The constitutive relationships for fluid flow and solute transport in porous media, such as capillary pressure-saturation curves, relative permeability-saturation curves, dispersivity-saturation, and mass transfer rates, form the cornerstones of continuum-scale Darcy-scale flow and transport. These relationships link the porous medium characteristics to the macroscopic proxies and parameters.
The complex nature of geological samples representing heterogeneous complex layered porous media in pore-scale controls the macroscopic two-phase flow and solute transport. One ubiquitous heterogeneity in natural rocks is the pore size spatial distribution and correlation that can be inferred and characterized using pore-scale imaging techniques such as x-ray computed tomography.
The Lattice Boltzmann Method (LBM) is widely used for diverse geoenvironmental and geo-energy applications to simulate fluid flow and solute transport in porous media. Numerical modeling of advection-diffusion-reaction (ADR) processes pose a formidable computational challenge due to the complex geometry of the porous media and the multiscale multicomponent nature of the flow, transport, and reactions.
Computational fluid dynamics (CFD) based on the Navier-Stokes equations is now widely used in industry, often run on high-performance computer clusters of CPU nodes. Direct Numerical Simulation of pore-scale processes can delineate moments of interest (in space and time) and elucidate underlying mechanisms and governing factors in ADR studies.
The LBM is based on the Boltzmann equation and kinetic theory as opposed to the conventional CFD that directly solves the NS equations. A promising advantage of LBM over NS solvers is the inherent capabilities for parallelism owing to the local data access pattern. In LBM, the computation on each node is independent, and the data transmission only happens between two adjacent nodes. This localized data communication mode and inherent additivity of its numerical implementation make LBM ideal for GPU parallel computation.
GPU parallel computation becomes increasingly more desired because of the high performance and efficiency of traditional computation on CPUs. The computation capacity of GPUs is order(s) of magnitude greater than the mainstream CPUs in terms of memory bandwidth and peak performance. Therefore, CUDA-enabled GPU parallel computation will shape the future of demanding computational tasks such as those in porous media research.
This thesis aims to achieve a numerical framework for regions of interest in mesoscale at a significantly reduced computational cost. To do so, we propose to couple a lattice Boltzmann Method (LBM) solver running on graphics processing units (GPUs) using CUDA (Compute Unified Device Architecture) with or without a Navier-Stokes (NS) solver running on computation on central processing units (CPUs).
Solving advection-diffusion-reaction (ADR) equations for pore-scale porous media flows flow based on real geometry (static/dynamic) of x-ray tomography imaging data became a paramount direction in Computational Geosciences due to the variety and versatility of applications. It requires multidisciplinary tasks of image processing, computational fluid modeling, and high-performance computing. We suggest implementing volumetric LBM (VLBM) for velocity field simulation as an improved technique for precisely tracking solid to fluid ratio on the smooth solid boundary lattices, coupling the direct flow simulator with the multicomponent solute transport and, if necessary, with a geochemical module such as Phreeqc or Reaktoro for voxel-based local equilibrium and kinetic reactions.

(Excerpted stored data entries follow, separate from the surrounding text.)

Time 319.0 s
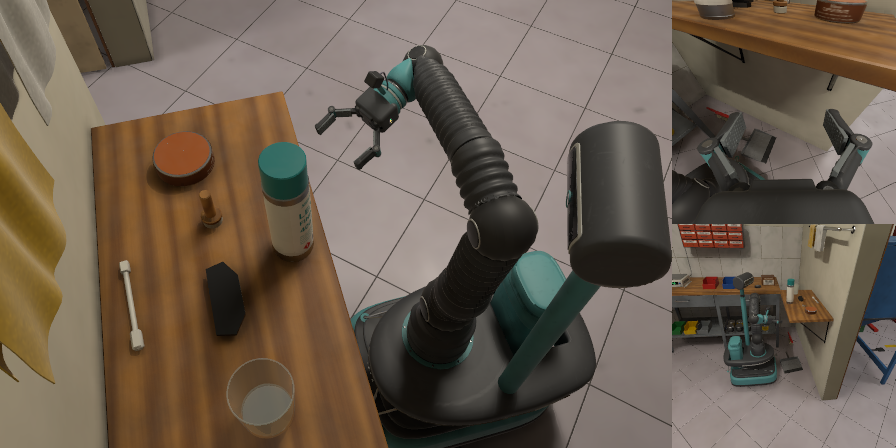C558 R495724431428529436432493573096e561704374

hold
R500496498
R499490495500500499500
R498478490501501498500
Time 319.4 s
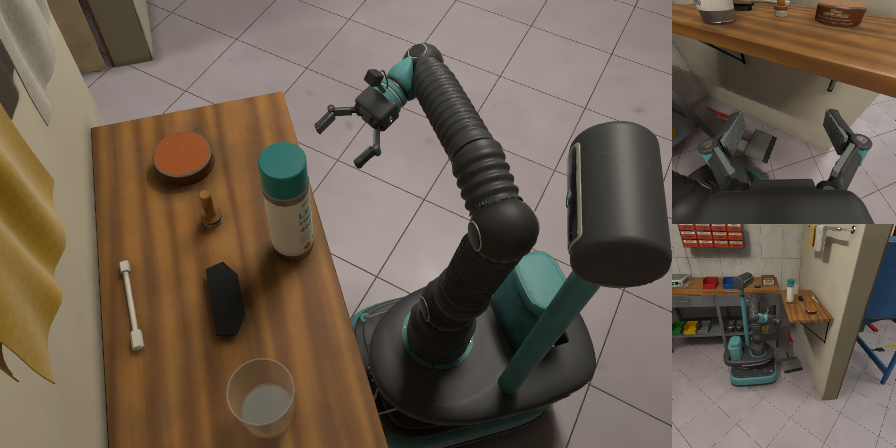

For each part, candidates will have training and responsibilities to develop the necessary tools for carrying out the research, conducting the research to answer open questions, following the overall objectives, and compiling a report/manuscript to present the results and discuss findings.
With active participation and supervisors' directions, the candidates will have an opportunity to be involved in state-of-the-art research, receive training in experimental and modeling techniques, familiarize themselves with reactive transport studies, and be part of a lively curiosity-driven research group.
In collaboration with supervisors, the candidates will disseminate the project outcome in conference proceedings, if possible, peer-reviewed articles. The project will be an opportunity to start learning and working with techniques for studying the fluid flow and reactive transport processes relevant not only for CO2 storage but also for hydrogen storage, geothermal energy, waste disposal, and environmental studies. In addition, this project will be an opportunity to master programming skills (CUDA, C++, and Python), a big plus for any future career.